Australia is the largest provider of development aid for East Timor. Over 550 East Timorese have studied in Australia with the Australia Award Scholarship and more than 450 with the help of the New Colombo Plan (as of 2017).

Documentaries

  • James Kesteven / Amanda King : The Shadow Over East Timor (1990).
  • Fabio Cavadini / Amanda King: Time to Draw the Line (2017)

literature

Web links

Commons : Australian-East Timorese Relations  - collection of images, videos and audio files

Individual evidence

  1. Borneo Bulletin: Business opportunities aplenty in Timor-Leste , June 10, 2017 , accessed on June 14, 2017.
  2. Kisho Tsuchiya: Indigenization of the Pacific War in Timor Island: A Multi-language Study of its Contexts and Impact , p. 6 , Journal War & Society, Vol. 38, No. February 1, 2018.
  3. ^ Petition calls for an award for Timor-Leste. In: Wikinews.

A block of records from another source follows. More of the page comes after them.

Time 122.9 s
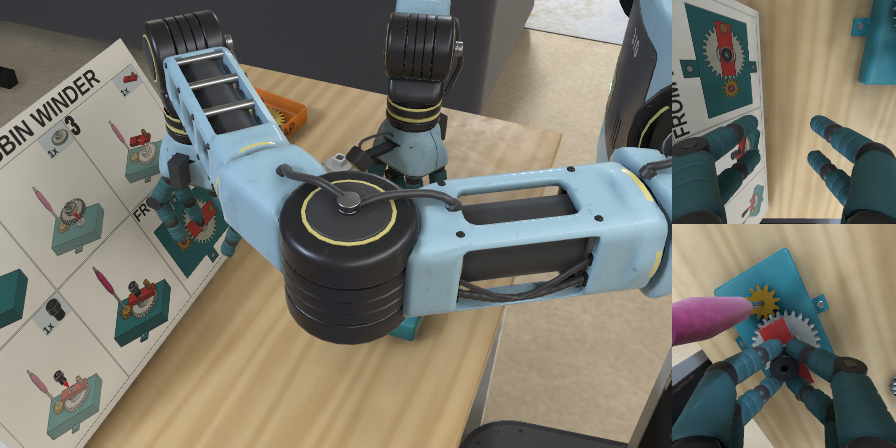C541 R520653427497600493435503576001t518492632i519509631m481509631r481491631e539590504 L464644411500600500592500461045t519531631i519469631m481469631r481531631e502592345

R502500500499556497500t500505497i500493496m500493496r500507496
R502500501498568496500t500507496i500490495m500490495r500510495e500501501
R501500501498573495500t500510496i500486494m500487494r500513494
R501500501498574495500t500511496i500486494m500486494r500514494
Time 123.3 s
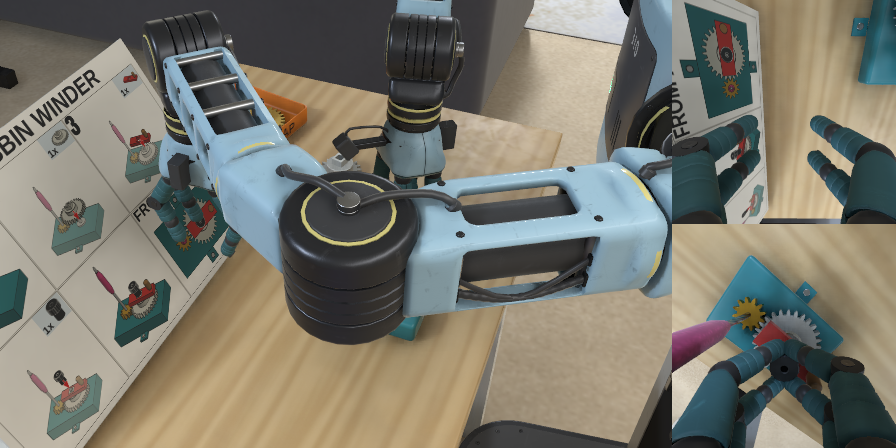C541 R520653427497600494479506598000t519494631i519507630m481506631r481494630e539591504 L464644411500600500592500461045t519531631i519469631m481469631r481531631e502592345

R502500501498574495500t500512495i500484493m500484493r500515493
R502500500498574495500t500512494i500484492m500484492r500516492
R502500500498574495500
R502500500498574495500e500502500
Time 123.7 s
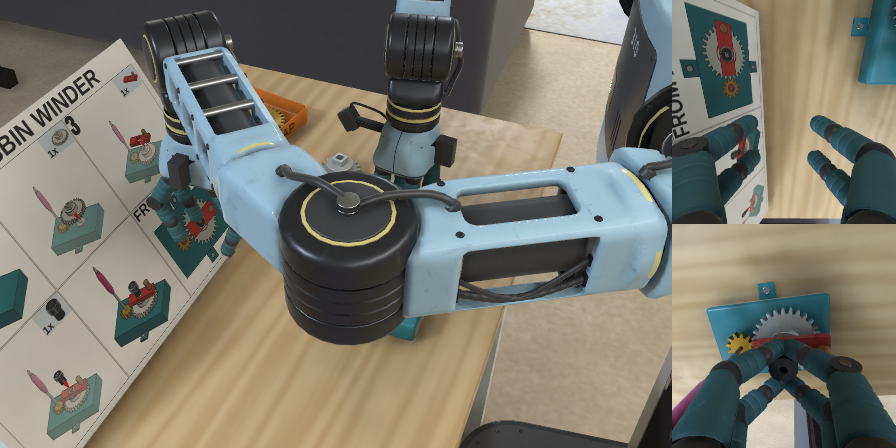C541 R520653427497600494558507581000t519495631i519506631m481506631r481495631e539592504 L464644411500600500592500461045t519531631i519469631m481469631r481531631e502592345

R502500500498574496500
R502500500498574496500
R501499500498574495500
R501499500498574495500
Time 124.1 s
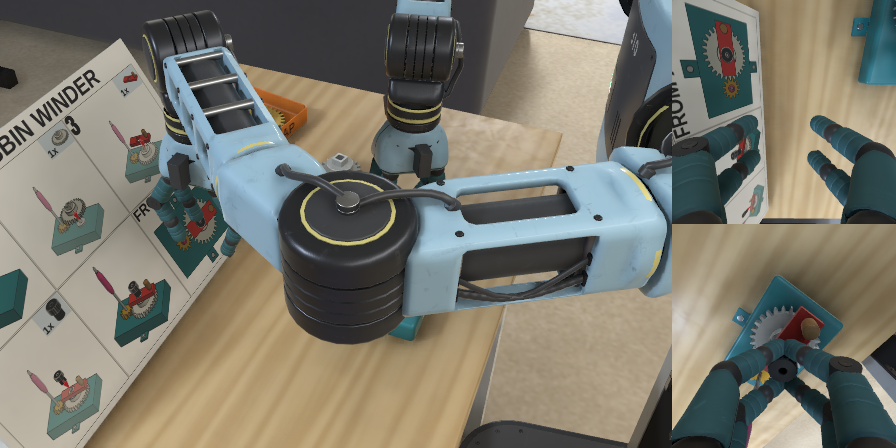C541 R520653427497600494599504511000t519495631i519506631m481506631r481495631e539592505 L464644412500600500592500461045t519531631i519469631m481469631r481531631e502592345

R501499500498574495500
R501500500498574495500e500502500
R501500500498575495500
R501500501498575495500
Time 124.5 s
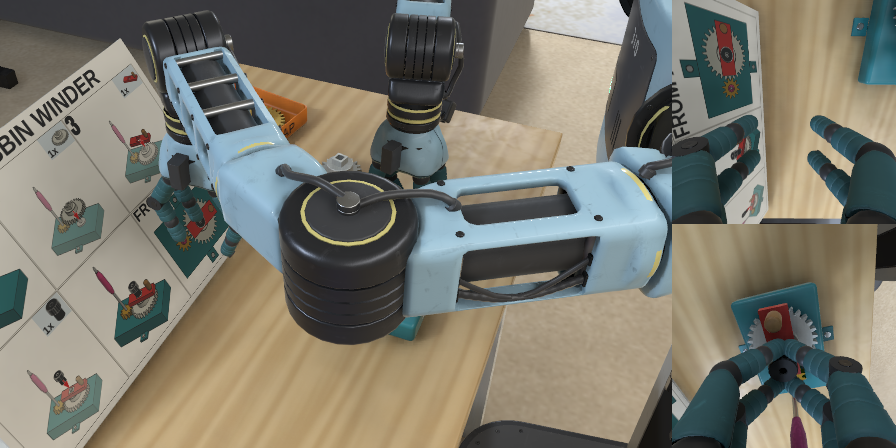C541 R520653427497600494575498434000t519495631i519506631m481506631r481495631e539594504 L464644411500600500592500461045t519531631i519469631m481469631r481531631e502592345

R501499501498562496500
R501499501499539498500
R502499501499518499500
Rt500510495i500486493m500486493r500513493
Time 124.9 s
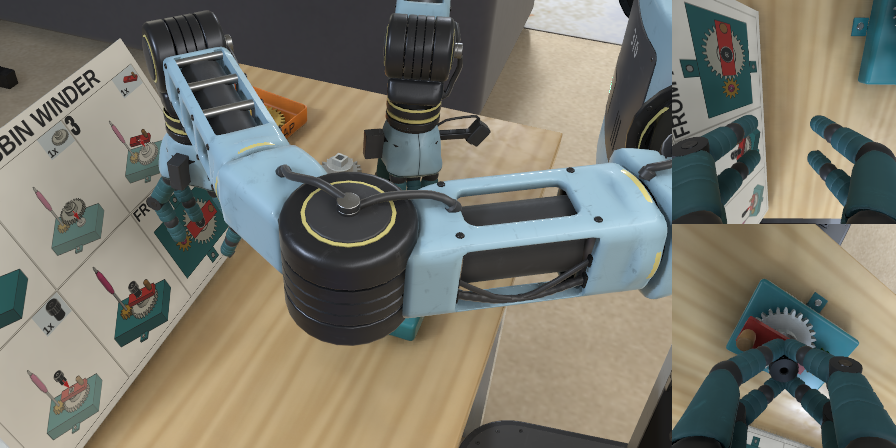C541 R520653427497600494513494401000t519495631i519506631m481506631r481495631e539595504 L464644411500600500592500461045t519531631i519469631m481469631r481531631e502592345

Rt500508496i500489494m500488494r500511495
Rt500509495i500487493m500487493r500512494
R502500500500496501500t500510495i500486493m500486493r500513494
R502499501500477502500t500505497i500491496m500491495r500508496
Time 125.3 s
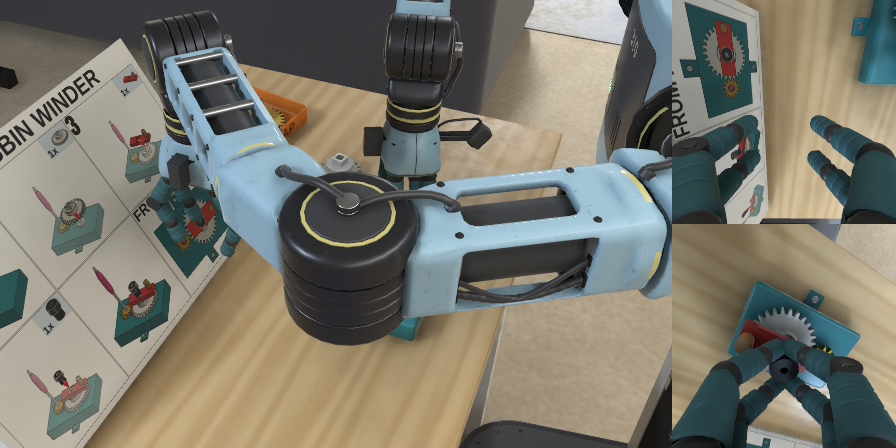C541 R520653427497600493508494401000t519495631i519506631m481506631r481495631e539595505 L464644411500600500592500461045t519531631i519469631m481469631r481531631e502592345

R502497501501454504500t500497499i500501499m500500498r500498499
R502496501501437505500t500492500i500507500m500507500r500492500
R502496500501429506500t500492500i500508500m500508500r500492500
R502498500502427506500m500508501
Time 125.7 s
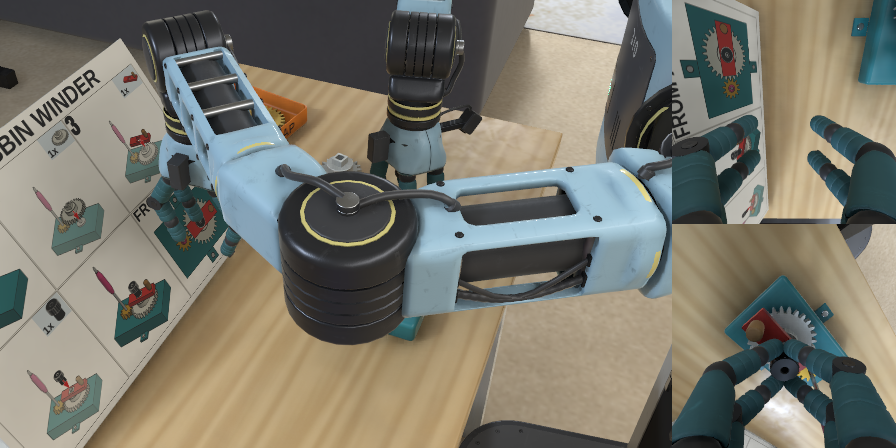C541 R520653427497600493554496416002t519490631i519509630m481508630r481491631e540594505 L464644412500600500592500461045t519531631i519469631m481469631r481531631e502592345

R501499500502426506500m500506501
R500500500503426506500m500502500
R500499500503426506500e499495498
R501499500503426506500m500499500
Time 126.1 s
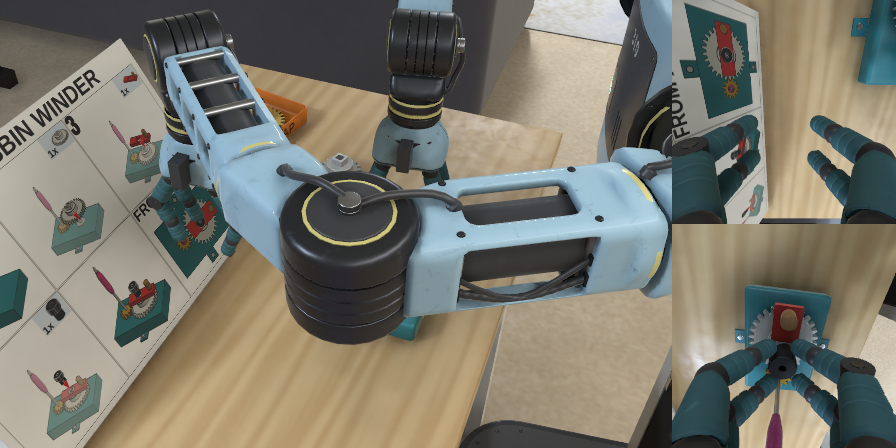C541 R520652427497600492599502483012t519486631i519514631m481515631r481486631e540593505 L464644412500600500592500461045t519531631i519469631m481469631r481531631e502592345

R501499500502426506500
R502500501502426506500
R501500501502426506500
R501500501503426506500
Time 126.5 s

November 6, 2009.
  4. Eureka Street: Timor Diggers' guerrilla war , April 24, 2010 , accessed April 24, 2020.
  5. ^ ETAN: List of East Timor Support and Solidarity Groups Worldwide , accessed January 24, 2018.
  6. a b President of East Timors : PRESIDENT OF THE REPUBLIC RECEIVES CREDENTIAL LETTERS FROM FOUR NEW AMBASSADORS , February 22, 2018 , accessed on February 25, 2018.
  7. a b c d The Biographical Dictionary of Australian Senate: McINTOSH, Gordon Douglas (1925–), Senator for Western Australia, 1974–87 (Australian Labor Party) , accessed March 13, 2019.
  8. Christopher Daase, Stefan Engert, Michel-André Horelt, Judith Renner, Renate Strassner: Apology and Reconciliation in International Relations: The Importance of Being Sorry , p. 261, 2015 .
  9. Resolution 3485 of the United Nations General Assembly .
  10. The Guardian: Timor-Leste: court upholds Australian government refusal to release documents on Indonesia's invasion , July 3, 2020 , accessed July 4, 2020.
  11. ^ A b Government of East Timor: Governo expressa condolências pela morte de Gordon McIntosh , accessed March 1, 2019.
  12. ^ A b John Braithwaite, Hilary Charlesworth, Adérito Soares : Networked Governance of Freedom and Tyranny: Peace in Timor-Leste , pp. 106-107 , ANU press 2012.
  13. Monika Schlicher, Maria Tschanz: Die Kraft der Musik: Resistance and Poetry , in the magazine Südostasien, December 8, 2019 , accessed on December 11, 2019.
  14. Braithwaite, Charlesworth, Soares 2012, p. 93.
  15. ABC: Howard pushed me on E Timor referendum: Habibie , November 15, 2008 , accessed August 2, 2019.
  16. Timor Gap Treaty of 1989
  17. Sydney Morning Herald Australia's unscrupulous pursuit of East Timor's oil needs to stop , January 11, 2017 , accessed January 20, 2017.
  18. La'o Hamutuk: Information about Treaties between Australia and Timor-Leste Goodbye CMATS, welcome Maritime Boundaries , accessed March 18, 2018.
  19. Materials on East Timor during World War II , 2008 (Japanese, English)
  20. Steven Farram: Eaton and White in Portuguese Timor: The first two Australian consuls, 1946–1950 (PDF; 388 kB), accessed on September 21, 2013.
  21. Australian Foreign Office: Mr James Batley ( Memento July 14, 2014 in the Internet Archive )
  22. ^ Government of East Timor: Embaixadas de Timor-Leste , accessed on July 6, 2016.
  23. a b Direcção-Geral de Estatística: External Trade Statistics Annual Reports 2018 , accessed on April 17, 2019.
  24. a b Department of Foreign Affairs: Ambassador to Timor-Leste , January 4, 2018 , accessed January 6, 2018.